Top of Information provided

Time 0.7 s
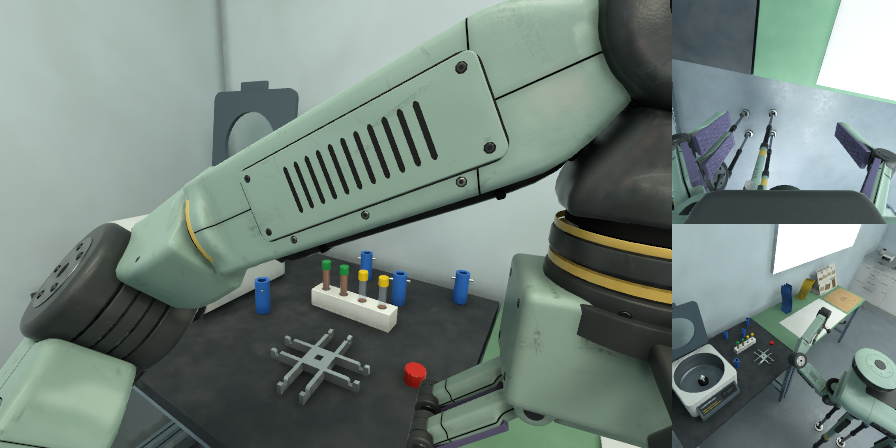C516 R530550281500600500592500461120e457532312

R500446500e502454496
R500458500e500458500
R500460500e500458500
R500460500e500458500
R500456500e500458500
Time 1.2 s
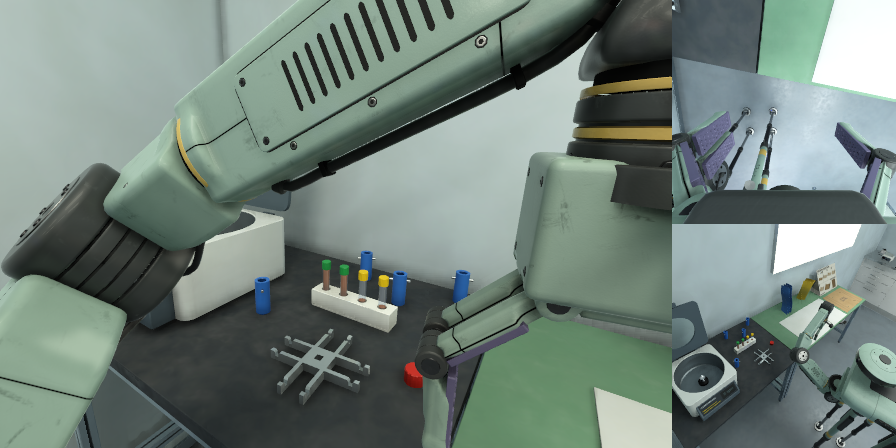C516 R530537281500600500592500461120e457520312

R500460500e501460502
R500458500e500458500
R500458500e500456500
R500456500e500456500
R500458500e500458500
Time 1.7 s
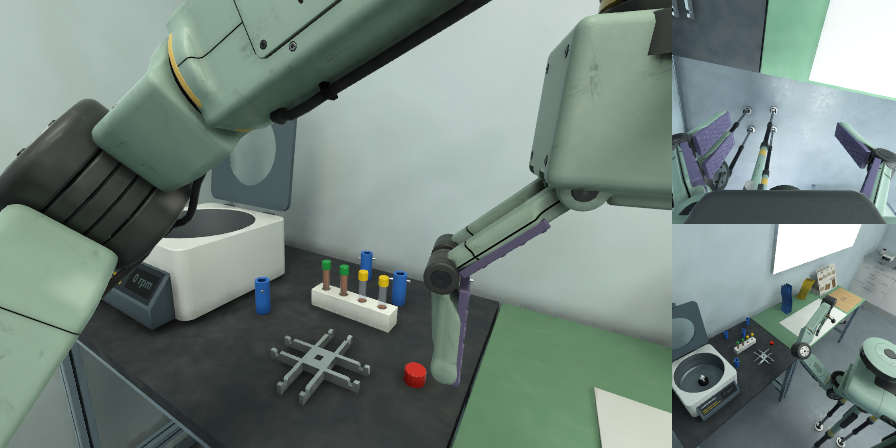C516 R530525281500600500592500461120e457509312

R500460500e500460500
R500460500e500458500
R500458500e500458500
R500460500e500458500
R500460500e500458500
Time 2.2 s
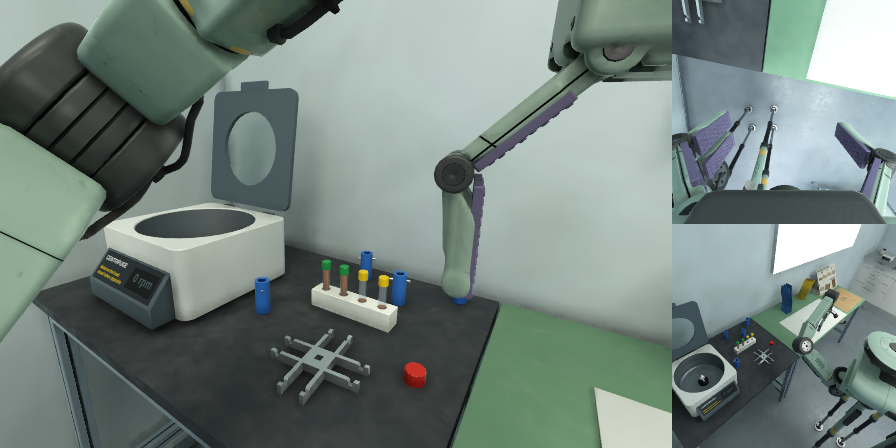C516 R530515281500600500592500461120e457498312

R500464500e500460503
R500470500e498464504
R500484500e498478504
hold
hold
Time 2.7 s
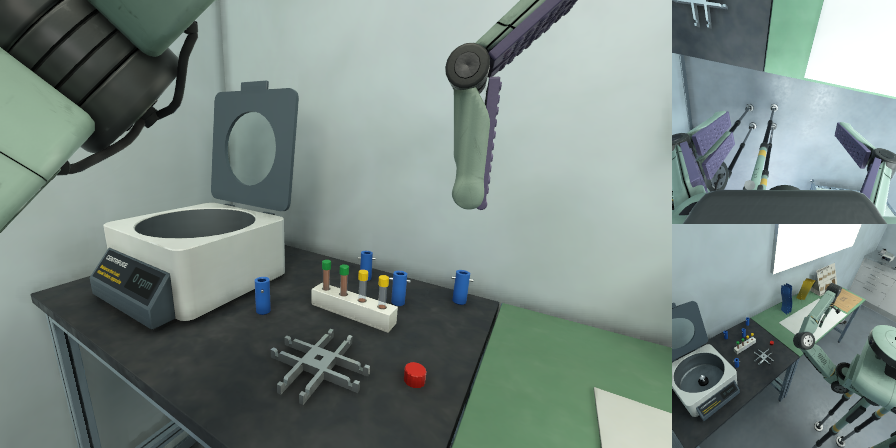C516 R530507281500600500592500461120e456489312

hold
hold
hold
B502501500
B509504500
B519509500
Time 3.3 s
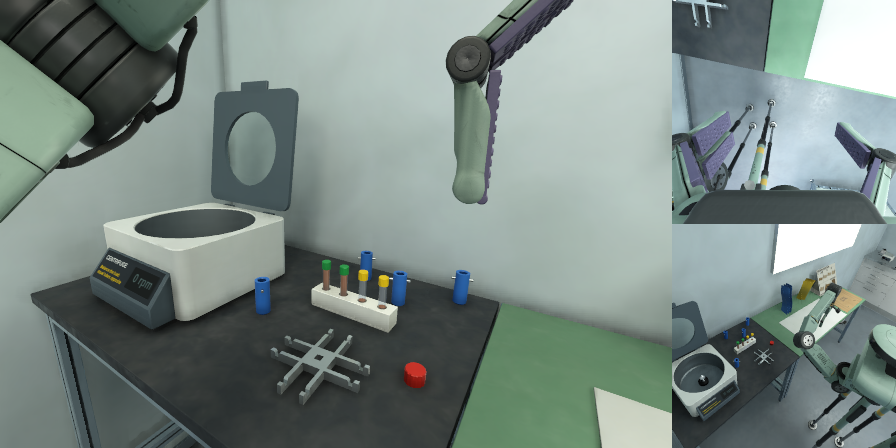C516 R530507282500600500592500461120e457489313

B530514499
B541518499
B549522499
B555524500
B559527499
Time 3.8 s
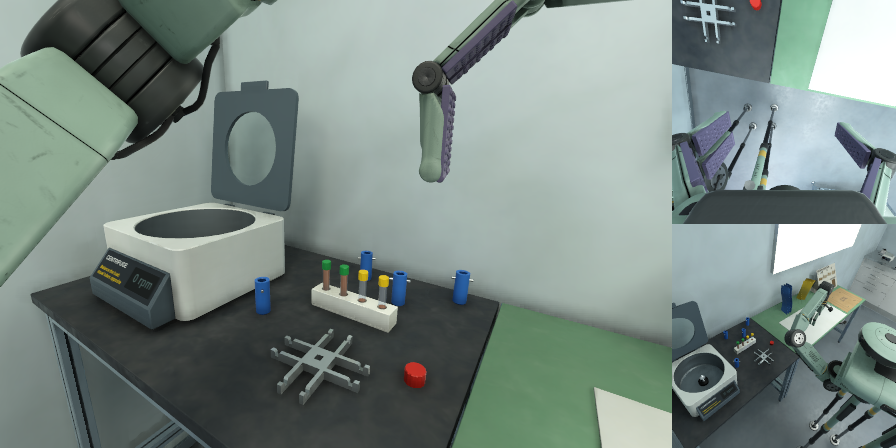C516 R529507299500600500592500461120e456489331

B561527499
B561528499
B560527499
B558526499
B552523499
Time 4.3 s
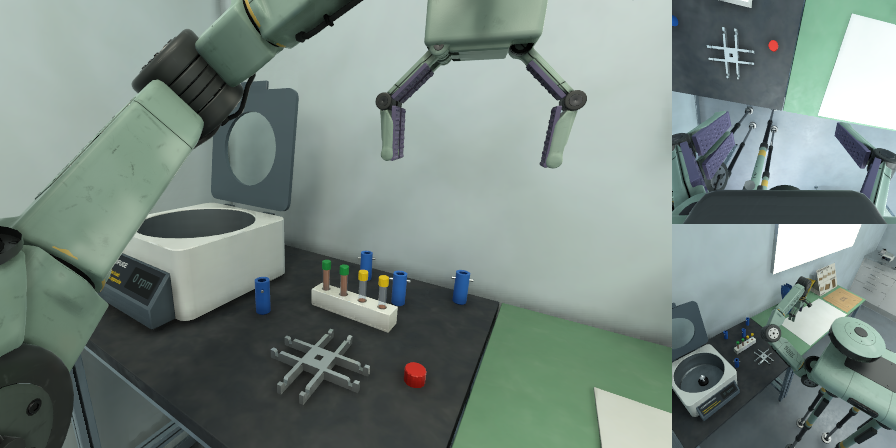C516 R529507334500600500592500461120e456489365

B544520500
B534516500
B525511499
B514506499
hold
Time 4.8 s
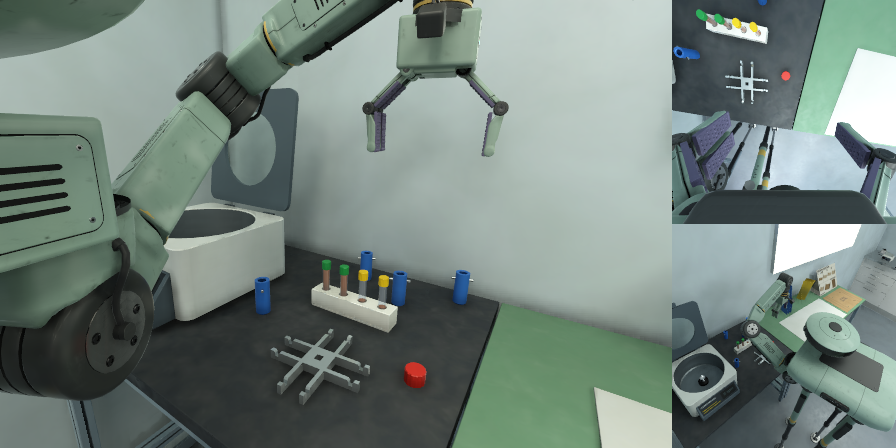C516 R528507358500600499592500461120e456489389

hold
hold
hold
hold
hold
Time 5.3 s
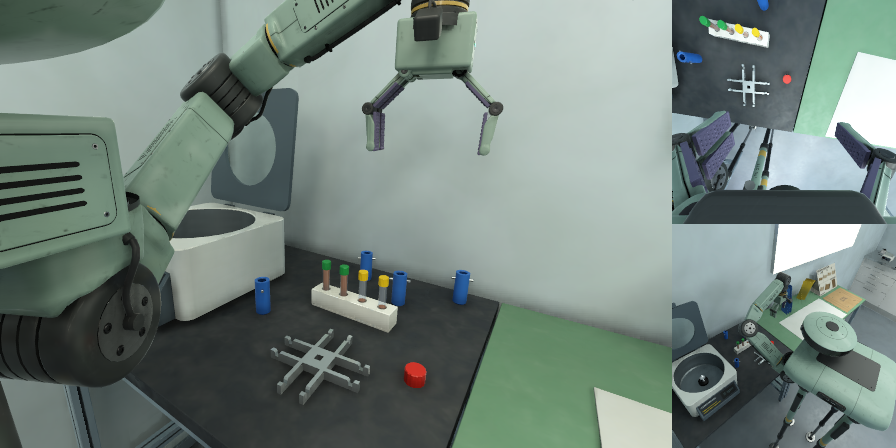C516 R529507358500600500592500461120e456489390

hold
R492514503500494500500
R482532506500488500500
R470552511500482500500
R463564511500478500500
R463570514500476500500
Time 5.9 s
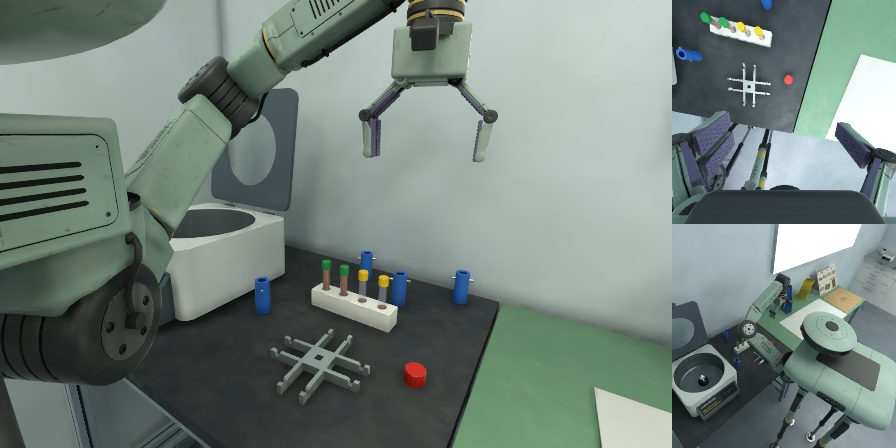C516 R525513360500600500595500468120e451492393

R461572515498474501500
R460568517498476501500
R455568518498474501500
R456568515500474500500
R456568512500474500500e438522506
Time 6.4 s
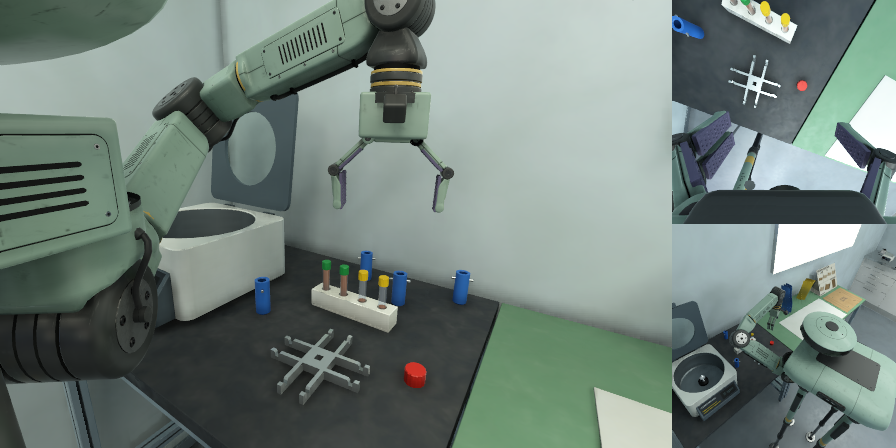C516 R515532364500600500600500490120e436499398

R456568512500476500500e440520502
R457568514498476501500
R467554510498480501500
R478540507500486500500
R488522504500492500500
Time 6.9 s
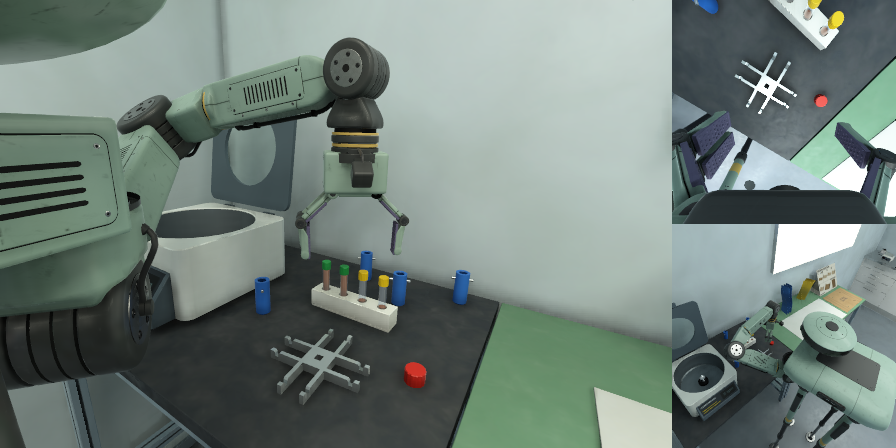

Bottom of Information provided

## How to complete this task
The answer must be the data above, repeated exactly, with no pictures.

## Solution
Time 0.7 s
C516 R530550281500600500592500461120e457532312

R500446500e502454496
R500458500e500458500
R500460500e500458500
R500460500e500458500
R500456500e500458500
Time 1.2 s
C516 R530537281500600500592500461120e457520312

R500460500e501460502
R500458500e500458500
R500458500e500456500
R500456500e500456500
R500458500e500458500
Time 1.7 s
C516 R530525281500600500592500461120e457509312

R500460500e500460500
R500460500e500458500
R500458500e500458500
R500460500e500458500
R500460500e500458500
Time 2.2 s
C516 R530515281500600500592500461120e457498312

R500464500e500460503
R500470500e498464504
R500484500e498478504
hold
hold
Time 2.7 s
C516 R530507281500600500592500461120e456489312

hold
hold
hold
B502501500
B509504500
B519509500
Time 3.3 s
C516 R530507282500600500592500461120e457489313

B530514499
B541518499
B549522499
B555524500
B559527499
Time 3.8 s
C516 R529507299500600500592500461120e456489331

B561527499
B561528499
B560527499
B558526499
B552523499
Time 4.3 s
C516 R529507334500600500592500461120e456489365

B544520500
B534516500
B525511499
B514506499
hold
Time 4.8 s
C516 R528507358500600499592500461120e456489389

hold
hold
hold
hold
hold
Time 5.3 s
C516 R529507358500600500592500461120e456489390

hold
R492514503500494500500
R482532506500488500500
R470552511500482500500
R463564511500478500500
R463570514500476500500
Time 5.9 s
C516 R525513360500600500595500468120e451492393

R461572515498474501500
R460568517498476501500
R455568518498474501500
R456568515500474500500
R456568512500474500500e438522506
Time 6.4 s
C516 R515532364500600500600500490120e436499398

R456568512500476500500e440520502
R457568514498476501500
R467554510498480501500
R478540507500486500500
R488522504500492500500
Time 6.9 s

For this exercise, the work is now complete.